Karim Aïnouz : Oui, j’étais assez surpris d’être aussi igno­rant de cette histoire. Je crois que c’est surtout un film sur l’igno­rance de la colo­ni­sa­tion. Et je voulais montrer ce qui avait fait que mon père était parti aux États-Unis. C’était donc très impor­tant pour moi en rentrant du voyage de retrou­ver les images qui racon­taient ce qu’é­tait ce pays. J’ai d’abord beau­coup trouvé d’images d’ar­chive dans les musées mili­taires français, mais c’était évidem­ment des images très colo­nia­listes. C’est en trou­vant des archives en Tché­quie et dans d’autres pays “non alignés” que j’ai pu les inté­grer au film et les confron­ter à la matière brute du docu­men­taire. Le film s’en est profon­dé­ment modi­fié.

C’est presque devenu une mission pour moi de mettre au jour des histoires qui ont été éclip­sées. Je suis de plus en plus inté­ressé par donner un visage à un passé qui n’a pas de visage.

Karim Aïnouz

C’est un docu­men­taire construit comme un rêve comme vos fictions comme Le Jeu de la Reine ou La Vie invi­sible d’Eu­ri­dice

Jude Law et Alice Vikan­der dans Le Jeu de la Reine de Karim Aïnouz.

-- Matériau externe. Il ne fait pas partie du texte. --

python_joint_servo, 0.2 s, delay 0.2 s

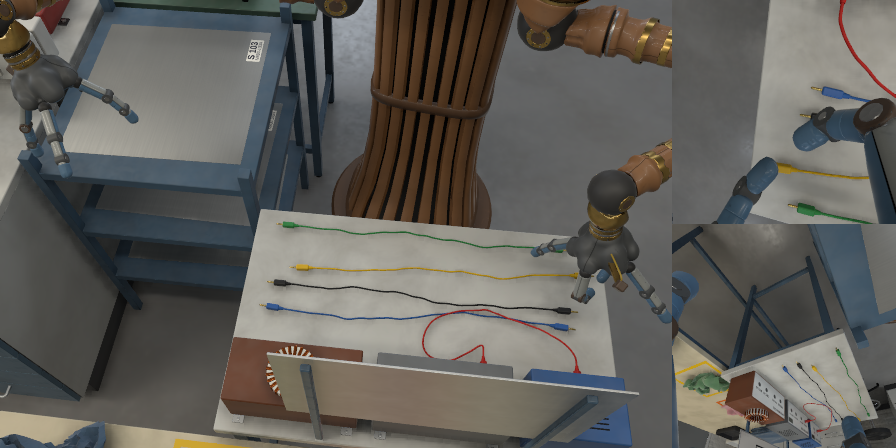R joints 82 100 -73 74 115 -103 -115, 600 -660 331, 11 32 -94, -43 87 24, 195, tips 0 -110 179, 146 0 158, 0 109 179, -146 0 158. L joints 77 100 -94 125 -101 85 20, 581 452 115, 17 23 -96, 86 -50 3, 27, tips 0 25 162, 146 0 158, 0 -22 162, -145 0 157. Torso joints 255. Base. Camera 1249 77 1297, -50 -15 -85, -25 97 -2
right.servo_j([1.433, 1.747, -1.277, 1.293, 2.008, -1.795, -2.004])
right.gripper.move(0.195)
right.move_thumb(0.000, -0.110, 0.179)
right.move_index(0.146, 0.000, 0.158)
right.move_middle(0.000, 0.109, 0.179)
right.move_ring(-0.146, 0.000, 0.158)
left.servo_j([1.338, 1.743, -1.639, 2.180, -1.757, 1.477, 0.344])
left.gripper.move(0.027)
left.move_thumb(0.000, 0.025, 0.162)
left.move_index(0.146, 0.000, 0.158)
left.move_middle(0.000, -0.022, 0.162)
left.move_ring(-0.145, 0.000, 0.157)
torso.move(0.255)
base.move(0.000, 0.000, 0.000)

Oui, Le Jeu de la reine, c’est une histoire très distante mais c’est l’his­toire d’un pouvoir colo­nial avant l’heure. Euri­dice aussi. C’est de plus en plus impor­tant pour moi de mettre au jour des histoires qui ont été éclip­sées. C’est presque comme si j’avais une mission de racon­ter des histoires qui ont été occul­tées. Je suis de plus en plus inté­ressé par donner un visage à un passé qui n’a pas de visage. Dans Le Jeu de la reine, il était capi­tal pour moi de faire exis­ter cette femme dont on a très peu parlé.

Vous imagi­nez la créa­tion du monde selon la mytho­lo­gie kabyle, vos films, même histo­riques, sont toujours habi­tés par l’in­ven­tion visuelle.

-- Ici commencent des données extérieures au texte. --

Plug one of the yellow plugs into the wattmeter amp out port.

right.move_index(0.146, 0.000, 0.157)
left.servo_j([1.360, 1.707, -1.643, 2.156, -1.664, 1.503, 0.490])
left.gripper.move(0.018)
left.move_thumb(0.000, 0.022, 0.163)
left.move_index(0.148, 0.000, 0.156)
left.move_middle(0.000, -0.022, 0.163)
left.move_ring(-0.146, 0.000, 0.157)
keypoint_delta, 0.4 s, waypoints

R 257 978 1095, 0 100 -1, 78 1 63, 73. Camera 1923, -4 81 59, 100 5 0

Oui, je suis un vrai enfant du métis­sage dans tous les sens du mot et j’ai commencé à faire des images à partir du cinéma expé­ri­men­tal améri­cain des années 70. Dans les films de fiction, qu’ils soient chers ou pas, il y a toujours beau­coup d’enjeux. J’ai vrai­ment abordé Marin des montagnes comme un moment de liberté. C’est un espace poétique où j’ai tiré tous les tiroirs que j’avais ouverts, même s’il reste narra­tif. Pour moi, c’est vrai­ment mon film le plus mature qui rejoint toutes mes influences. C’est comme si j’avais entendu toutes ces années-là pour faire ce film de façon complè­te­ment libre.

Vous ne vous êtes jamais senti vrai­ment libre de faire du cinéma ?

Non. Au Brésil, dans la famille où je suis né, ma mère était prof de fac mais nous appar­te­nions à une classe moyenne pour laquelle le cinéma semblait vrai­ment un rêve inac­ces­sible. Je ne pouvais même pas en rêver, ça n’exis­tait pas !. J’ai étudié l’ar­chi­tec­ture. J’ai essayé de faire de la pein­ture, mais je n’avais aucun talent.. Donc j’ai commencé à faire de la photo. Puis douce­ment je suis venu au super 8, etc. Mais j’abor­dais chaque film comme un nouveau terri­toire et un grand privi­lège, je n’en reve­nais pas ! Je n’au­rais jamais imaginé en être capable même d’un point de vue pratique. J’ai toujours expé­ri­menté, et j’ai fait beau­coup d’er­reurs. Donc j’ai appris.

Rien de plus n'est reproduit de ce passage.